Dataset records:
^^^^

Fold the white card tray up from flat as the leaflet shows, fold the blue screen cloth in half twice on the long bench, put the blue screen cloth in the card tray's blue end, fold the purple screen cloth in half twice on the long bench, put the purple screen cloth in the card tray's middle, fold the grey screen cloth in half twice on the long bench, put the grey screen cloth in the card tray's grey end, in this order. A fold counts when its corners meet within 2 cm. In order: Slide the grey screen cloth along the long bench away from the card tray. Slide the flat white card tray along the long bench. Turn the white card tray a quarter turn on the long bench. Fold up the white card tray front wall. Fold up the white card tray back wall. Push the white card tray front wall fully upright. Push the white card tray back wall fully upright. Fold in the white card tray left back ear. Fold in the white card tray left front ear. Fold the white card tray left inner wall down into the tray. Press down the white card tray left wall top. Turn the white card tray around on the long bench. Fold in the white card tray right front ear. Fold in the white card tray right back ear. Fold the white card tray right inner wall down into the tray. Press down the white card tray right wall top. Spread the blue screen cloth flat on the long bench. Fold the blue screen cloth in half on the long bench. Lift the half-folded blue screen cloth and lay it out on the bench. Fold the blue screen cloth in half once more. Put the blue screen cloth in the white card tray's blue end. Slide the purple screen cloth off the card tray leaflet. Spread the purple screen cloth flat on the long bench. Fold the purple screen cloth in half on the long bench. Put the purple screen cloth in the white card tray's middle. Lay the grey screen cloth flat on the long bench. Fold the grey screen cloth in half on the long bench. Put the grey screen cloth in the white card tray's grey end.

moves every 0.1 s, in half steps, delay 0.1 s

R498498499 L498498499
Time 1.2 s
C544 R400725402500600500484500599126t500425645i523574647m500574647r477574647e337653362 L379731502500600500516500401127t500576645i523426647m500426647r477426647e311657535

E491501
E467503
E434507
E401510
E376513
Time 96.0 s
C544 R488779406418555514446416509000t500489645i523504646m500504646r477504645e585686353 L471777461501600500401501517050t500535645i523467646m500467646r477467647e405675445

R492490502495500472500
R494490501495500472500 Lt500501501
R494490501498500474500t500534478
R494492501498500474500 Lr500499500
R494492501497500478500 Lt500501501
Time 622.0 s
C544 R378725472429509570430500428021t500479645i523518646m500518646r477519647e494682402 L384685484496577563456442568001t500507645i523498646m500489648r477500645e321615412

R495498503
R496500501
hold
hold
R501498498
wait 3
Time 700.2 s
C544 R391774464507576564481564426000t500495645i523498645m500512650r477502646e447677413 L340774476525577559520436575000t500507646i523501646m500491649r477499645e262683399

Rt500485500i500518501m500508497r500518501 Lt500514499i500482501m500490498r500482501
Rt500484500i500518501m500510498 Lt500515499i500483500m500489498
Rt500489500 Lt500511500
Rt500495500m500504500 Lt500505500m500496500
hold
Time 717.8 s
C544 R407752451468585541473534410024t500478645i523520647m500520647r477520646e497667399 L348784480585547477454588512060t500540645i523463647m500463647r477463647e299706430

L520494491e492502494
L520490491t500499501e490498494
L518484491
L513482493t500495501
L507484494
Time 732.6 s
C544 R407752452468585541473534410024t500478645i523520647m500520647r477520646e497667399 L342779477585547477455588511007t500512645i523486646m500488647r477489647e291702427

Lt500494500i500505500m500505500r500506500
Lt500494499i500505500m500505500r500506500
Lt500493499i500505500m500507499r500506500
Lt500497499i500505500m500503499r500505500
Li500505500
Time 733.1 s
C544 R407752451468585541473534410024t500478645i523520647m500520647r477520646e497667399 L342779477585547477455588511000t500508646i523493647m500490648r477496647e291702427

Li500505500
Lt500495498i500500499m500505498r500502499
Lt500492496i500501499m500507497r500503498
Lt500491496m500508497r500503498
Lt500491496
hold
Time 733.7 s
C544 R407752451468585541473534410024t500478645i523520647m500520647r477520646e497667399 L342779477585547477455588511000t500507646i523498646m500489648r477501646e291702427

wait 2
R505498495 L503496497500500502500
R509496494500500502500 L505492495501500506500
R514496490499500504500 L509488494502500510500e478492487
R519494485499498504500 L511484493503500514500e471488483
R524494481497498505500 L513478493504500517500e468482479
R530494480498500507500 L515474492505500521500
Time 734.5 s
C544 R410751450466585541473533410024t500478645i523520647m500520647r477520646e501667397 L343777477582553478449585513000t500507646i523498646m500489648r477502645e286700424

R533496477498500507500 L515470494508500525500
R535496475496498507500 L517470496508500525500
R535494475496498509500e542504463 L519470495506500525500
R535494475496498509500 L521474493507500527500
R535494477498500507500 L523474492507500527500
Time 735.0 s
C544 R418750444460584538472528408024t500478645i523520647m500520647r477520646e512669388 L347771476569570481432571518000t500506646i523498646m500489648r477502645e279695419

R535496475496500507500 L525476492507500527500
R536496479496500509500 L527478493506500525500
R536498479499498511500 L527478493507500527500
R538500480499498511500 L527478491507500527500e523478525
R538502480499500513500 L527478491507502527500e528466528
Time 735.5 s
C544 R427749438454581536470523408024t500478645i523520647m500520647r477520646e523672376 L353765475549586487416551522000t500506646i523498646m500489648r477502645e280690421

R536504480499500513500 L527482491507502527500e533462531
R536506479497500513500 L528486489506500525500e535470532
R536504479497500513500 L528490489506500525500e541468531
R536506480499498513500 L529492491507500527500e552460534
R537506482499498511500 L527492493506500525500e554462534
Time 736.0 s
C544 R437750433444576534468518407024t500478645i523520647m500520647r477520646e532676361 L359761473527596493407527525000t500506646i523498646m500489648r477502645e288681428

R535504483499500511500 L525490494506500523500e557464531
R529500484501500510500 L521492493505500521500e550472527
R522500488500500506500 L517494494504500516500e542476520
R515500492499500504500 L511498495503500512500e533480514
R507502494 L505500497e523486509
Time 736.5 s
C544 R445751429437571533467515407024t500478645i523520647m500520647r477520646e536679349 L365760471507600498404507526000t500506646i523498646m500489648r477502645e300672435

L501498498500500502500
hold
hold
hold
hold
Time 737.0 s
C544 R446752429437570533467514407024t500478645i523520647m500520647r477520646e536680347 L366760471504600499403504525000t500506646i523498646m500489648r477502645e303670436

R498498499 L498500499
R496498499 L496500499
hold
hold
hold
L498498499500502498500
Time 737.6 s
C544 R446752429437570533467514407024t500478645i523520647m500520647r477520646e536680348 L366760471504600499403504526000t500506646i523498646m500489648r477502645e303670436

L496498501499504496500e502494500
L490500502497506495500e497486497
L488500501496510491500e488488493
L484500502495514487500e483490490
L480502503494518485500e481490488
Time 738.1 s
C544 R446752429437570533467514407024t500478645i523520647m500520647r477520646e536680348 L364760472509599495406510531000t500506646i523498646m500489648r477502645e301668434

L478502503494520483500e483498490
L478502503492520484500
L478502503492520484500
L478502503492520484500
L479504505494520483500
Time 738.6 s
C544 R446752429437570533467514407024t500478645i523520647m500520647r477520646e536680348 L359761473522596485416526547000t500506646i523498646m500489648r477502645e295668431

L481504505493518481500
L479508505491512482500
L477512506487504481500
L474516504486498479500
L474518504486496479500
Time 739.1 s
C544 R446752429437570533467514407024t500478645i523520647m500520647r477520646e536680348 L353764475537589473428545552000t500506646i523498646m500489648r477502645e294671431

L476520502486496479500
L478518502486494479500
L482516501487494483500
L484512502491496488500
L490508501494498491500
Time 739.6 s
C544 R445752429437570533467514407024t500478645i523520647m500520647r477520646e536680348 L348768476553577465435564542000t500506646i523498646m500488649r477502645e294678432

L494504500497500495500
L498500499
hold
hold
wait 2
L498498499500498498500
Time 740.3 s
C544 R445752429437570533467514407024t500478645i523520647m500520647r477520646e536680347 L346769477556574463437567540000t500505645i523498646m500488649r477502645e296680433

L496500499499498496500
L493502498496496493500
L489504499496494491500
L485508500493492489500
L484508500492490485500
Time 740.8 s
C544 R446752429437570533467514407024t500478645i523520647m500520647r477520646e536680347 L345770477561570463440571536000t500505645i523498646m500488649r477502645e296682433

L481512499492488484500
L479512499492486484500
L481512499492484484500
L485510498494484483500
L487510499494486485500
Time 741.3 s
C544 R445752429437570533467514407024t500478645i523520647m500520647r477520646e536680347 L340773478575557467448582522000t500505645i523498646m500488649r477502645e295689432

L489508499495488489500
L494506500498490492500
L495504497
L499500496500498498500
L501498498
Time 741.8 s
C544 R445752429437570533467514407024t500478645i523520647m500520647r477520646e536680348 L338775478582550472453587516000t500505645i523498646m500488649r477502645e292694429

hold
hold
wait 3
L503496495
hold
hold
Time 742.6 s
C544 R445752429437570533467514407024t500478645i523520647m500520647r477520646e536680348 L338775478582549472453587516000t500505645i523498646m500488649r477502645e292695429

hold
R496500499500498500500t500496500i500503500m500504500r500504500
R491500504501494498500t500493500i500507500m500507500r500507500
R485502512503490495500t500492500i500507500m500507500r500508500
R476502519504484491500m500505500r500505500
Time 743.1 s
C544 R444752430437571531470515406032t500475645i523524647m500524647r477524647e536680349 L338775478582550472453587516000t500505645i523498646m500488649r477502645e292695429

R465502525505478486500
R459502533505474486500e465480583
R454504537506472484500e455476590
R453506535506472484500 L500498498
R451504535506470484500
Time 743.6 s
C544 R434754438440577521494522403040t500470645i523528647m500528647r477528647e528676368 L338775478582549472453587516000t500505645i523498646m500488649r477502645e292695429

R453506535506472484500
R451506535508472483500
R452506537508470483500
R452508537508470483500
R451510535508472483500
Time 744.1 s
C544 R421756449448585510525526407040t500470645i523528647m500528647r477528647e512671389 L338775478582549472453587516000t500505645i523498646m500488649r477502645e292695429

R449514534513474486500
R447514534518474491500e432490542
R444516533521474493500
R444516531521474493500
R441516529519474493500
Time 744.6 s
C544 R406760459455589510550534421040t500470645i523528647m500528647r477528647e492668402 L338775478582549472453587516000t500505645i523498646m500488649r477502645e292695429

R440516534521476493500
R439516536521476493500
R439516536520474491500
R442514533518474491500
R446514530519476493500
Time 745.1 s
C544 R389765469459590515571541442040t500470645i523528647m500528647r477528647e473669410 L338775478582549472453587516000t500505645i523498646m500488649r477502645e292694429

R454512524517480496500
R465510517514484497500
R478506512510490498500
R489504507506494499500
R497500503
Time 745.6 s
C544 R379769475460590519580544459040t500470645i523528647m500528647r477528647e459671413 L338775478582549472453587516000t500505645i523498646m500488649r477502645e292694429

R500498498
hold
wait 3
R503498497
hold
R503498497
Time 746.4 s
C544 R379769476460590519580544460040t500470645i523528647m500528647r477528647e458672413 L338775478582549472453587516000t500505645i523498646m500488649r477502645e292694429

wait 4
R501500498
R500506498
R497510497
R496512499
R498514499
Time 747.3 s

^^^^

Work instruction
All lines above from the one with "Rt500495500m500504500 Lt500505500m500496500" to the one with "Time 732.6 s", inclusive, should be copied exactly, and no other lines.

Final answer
Rt500495500m500504500 Lt500505500m500496500
hold
Time 717.8 s
C544 R407752451468585541473534410024t500478645i523520647m500520647r477520646e497667399 L348784480585547477454588512060t500540645i523463647m500463647r477463647e299706430

L520494491e492502494
L520490491t500499501e490498494
L518484491
L513482493t500495501
L507484494
Time 732.6 s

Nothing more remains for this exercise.